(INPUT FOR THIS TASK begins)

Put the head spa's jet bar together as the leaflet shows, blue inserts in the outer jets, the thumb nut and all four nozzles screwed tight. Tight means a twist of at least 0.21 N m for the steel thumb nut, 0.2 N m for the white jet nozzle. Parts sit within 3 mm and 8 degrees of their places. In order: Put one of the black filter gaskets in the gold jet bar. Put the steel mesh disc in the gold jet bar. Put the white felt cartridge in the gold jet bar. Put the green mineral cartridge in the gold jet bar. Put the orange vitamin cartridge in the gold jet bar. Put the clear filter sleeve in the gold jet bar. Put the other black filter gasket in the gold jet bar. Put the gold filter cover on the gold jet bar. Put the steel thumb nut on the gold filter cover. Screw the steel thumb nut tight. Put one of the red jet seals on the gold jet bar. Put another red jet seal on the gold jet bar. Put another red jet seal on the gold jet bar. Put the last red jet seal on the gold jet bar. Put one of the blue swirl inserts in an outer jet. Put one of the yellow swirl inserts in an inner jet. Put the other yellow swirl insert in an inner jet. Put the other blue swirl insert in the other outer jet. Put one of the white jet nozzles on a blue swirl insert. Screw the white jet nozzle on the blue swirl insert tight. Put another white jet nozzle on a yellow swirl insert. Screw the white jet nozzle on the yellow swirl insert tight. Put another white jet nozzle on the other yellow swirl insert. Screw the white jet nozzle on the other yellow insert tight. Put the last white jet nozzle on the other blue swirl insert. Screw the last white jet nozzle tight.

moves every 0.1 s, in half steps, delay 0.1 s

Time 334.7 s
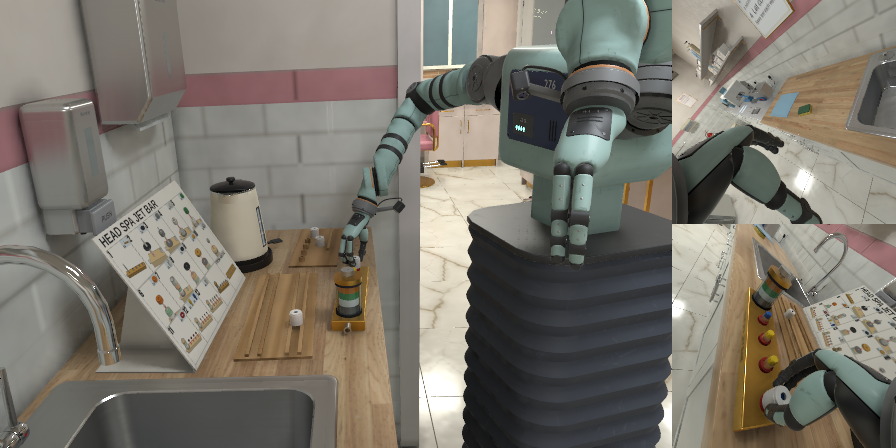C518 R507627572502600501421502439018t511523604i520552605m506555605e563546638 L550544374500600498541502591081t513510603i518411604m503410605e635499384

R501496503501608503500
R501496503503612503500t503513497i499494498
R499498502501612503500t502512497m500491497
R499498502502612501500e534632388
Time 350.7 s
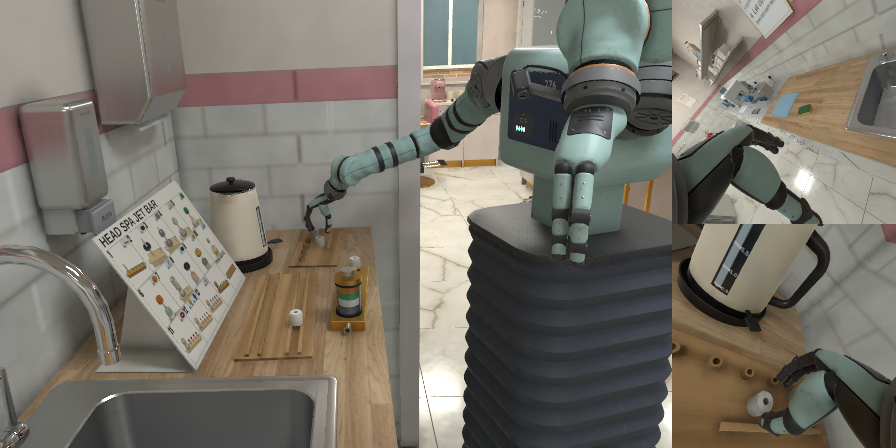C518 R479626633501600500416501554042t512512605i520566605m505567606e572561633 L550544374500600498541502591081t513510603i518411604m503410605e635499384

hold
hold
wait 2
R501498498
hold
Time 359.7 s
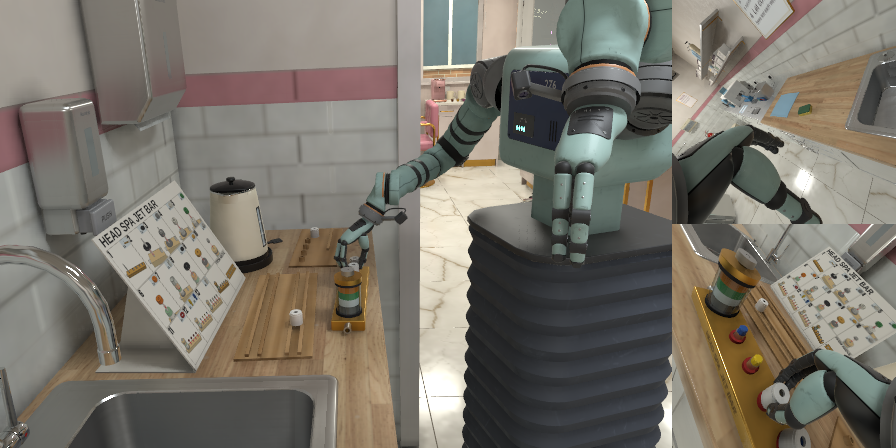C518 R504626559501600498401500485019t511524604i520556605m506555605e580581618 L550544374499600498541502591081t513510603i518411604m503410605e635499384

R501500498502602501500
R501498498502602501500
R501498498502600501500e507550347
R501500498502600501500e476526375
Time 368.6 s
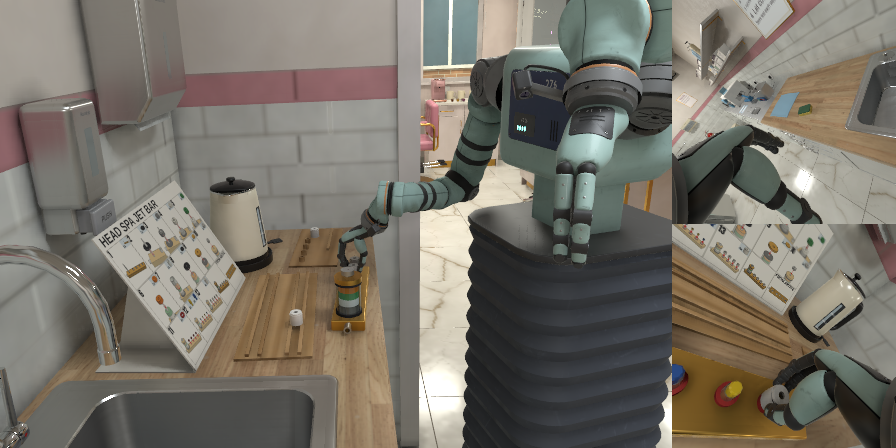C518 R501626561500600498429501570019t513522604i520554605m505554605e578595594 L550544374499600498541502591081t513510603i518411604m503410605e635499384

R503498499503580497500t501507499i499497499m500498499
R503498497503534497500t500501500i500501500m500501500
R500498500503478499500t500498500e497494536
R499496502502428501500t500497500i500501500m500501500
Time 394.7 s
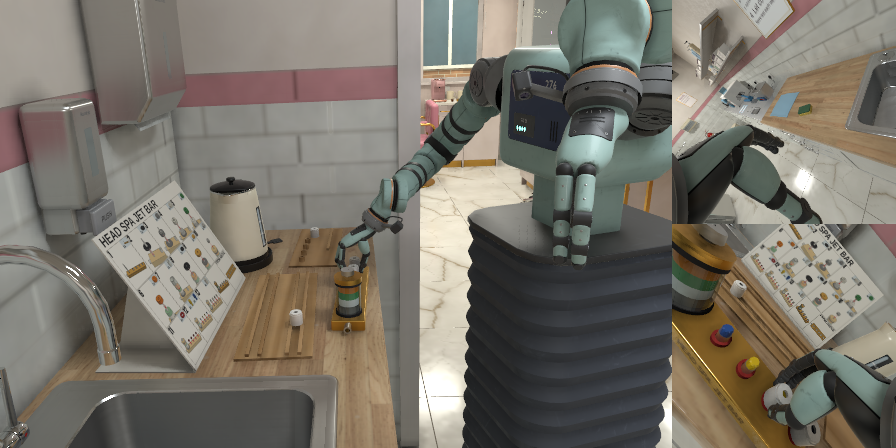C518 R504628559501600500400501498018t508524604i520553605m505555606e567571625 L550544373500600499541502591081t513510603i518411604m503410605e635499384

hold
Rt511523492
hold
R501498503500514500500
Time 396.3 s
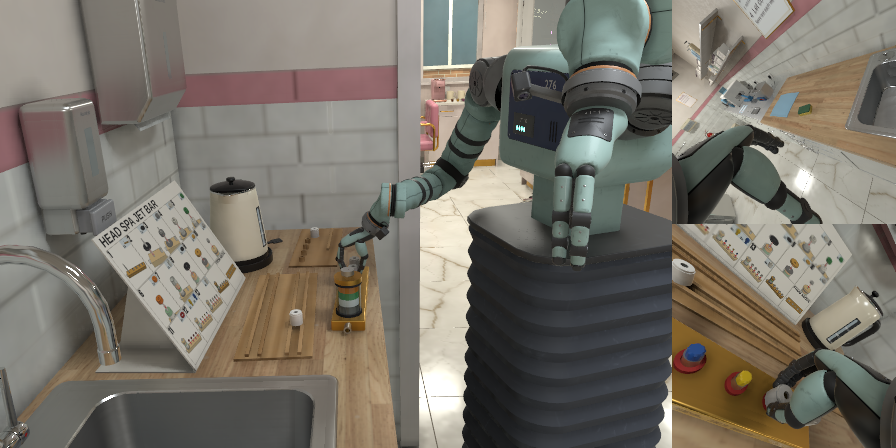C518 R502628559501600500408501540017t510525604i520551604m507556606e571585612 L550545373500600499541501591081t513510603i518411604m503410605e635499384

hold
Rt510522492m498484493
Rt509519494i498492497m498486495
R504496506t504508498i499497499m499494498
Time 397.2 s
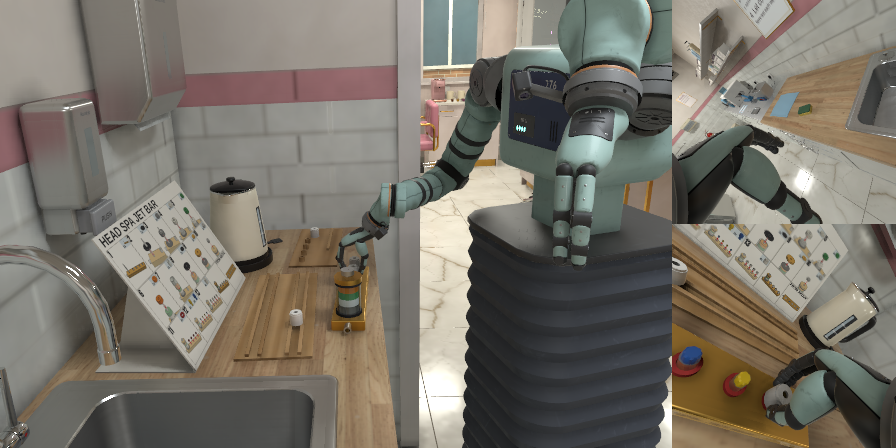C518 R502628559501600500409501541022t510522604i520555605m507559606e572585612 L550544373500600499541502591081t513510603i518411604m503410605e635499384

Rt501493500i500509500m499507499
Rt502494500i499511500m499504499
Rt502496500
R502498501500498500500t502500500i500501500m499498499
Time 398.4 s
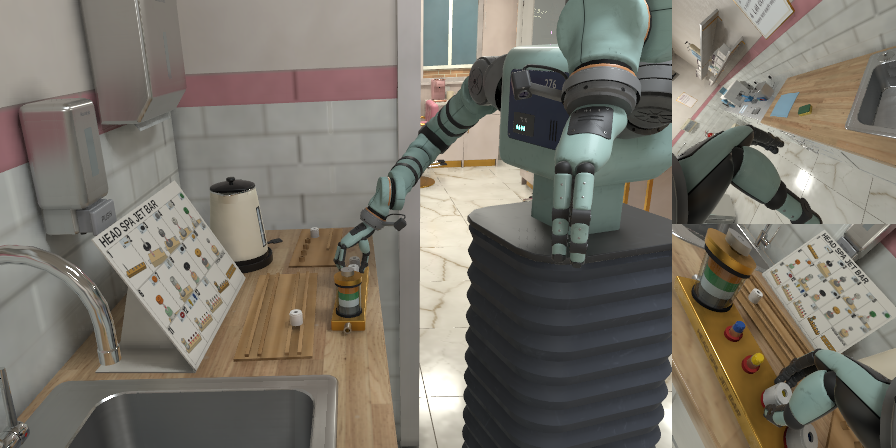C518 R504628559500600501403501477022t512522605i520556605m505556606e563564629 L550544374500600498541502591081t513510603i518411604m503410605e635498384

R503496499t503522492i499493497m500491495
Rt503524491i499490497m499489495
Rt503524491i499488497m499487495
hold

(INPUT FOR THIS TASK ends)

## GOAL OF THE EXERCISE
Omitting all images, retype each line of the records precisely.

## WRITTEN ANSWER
Put the head spa's jet bar together as the leaflet shows, blue inserts in the outer jets, the thumb nut and all four nozzles screwed tight. Tight means a twist of at least 0.21 N m for the steel thumb nut, 0.2 N m for the white jet nozzle. Parts sit within 3 mm and 8 degrees of their places. In order: Put one of the black filter gaskets in the gold jet bar. Put the steel mesh disc in the gold jet bar. Put the white felt cartridge in the gold jet bar. Put the green mineral cartridge in the gold jet bar. Put the orange vitamin cartridge in the gold jet bar. Put the clear filter sleeve in the gold jet bar. Put the other black filter gasket in the gold jet bar. Put the gold filter cover on the gold jet bar. Put the steel thumb nut on the gold filter cover. Screw the steel thumb nut tight. Put one of the red jet seals on the gold jet bar. Put another red jet seal on the gold jet bar. Put another red jet seal on the gold jet bar. Put the last red jet seal on the gold jet bar. Put one of the blue swirl inserts in an outer jet. Put one of the yellow swirl inserts in an inner jet. Put the other yellow swirl insert in an inner jet. Put the other blue swirl insert in the other outer jet. Put one of the white jet nozzles on a blue swirl insert. Screw the white jet nozzle on the blue swirl insert tight. Put another white jet nozzle on a yellow swirl insert. Screw the white jet nozzle on the yellow swirl insert tight. Put another white jet nozzle on the other yellow swirl insert. Screw the white jet nozzle on the other yellow insert tight. Put the last white jet nozzle on the other blue swirl insert. Screw the last white jet nozzle tight.

moves every 0.1 s, in half steps, delay 0.1 s

Time 334.7 s
C518 R507627572502600501421502439018t511523604i520552605m506555605e563546638 L550544374500600498541502591081t513510603i518411604m503410605e635499384

R501496503501608503500
R501496503503612503500t503513497i499494498
R499498502501612503500t502512497m500491497
R499498502502612501500e534632388
Time 350.7 s
C518 R479626633501600500416501554042t512512605i520566605m505567606e572561633 L550544374500600498541502591081t513510603i518411604m503410605e635499384

hold
hold
wait 2
R501498498
hold
Time 359.7 s
C518 R504626559501600498401500485019t511524604i520556605m506555605e580581618 L550544374499600498541502591081t513510603i518411604m503410605e635499384

R501500498502602501500
R501498498502602501500
R501498498502600501500e507550347
R501500498502600501500e476526375
Time 368.6 s
C518 R501626561500600498429501570019t513522604i520554605m505554605e578595594 L550544374499600498541502591081t513510603i518411604m503410605e635499384

R503498499503580497500t501507499i499497499m500498499
R503498497503534497500t500501500i500501500m500501500
R500498500503478499500t500498500e497494536
R499496502502428501500t500497500i500501500m500501500
Time 394.7 s
C518 R504628559501600500400501498018t508524604i520553605m505555606e567571625 L550544373500600499541502591081t513510603i518411604m503410605e635499384

hold
Rt511523492
hold
R501498503500514500500
Time 396.3 s
C518 R502628559501600500408501540017t510525604i520551604m507556606e571585612 L550545373500600499541501591081t513510603i518411604m503410605e635499384

hold
Rt510522492m498484493
Rt509519494i498492497m498486495
R504496506t504508498i499497499m499494498
Time 397.2 s
C518 R502628559501600500409501541022t510522604i520555605m507559606e572585612 L550544373500600499541502591081t513510603i518411604m503410605e635499384

Rt501493500i500509500m499507499
Rt502494500i499511500m499504499
Rt502496500
R502498501500498500500t502500500i500501500m499498499
Time 398.4 s
C518 R504628559500600501403501477022t512522605i520556605m505556606e563564629 L550544374500600498541502591081t513510603i518411604m503410605e635498384

R503496499t503522492i499493497m500491495
Rt503524491i499490497m499489495
Rt503524491i499488497m499487495
hold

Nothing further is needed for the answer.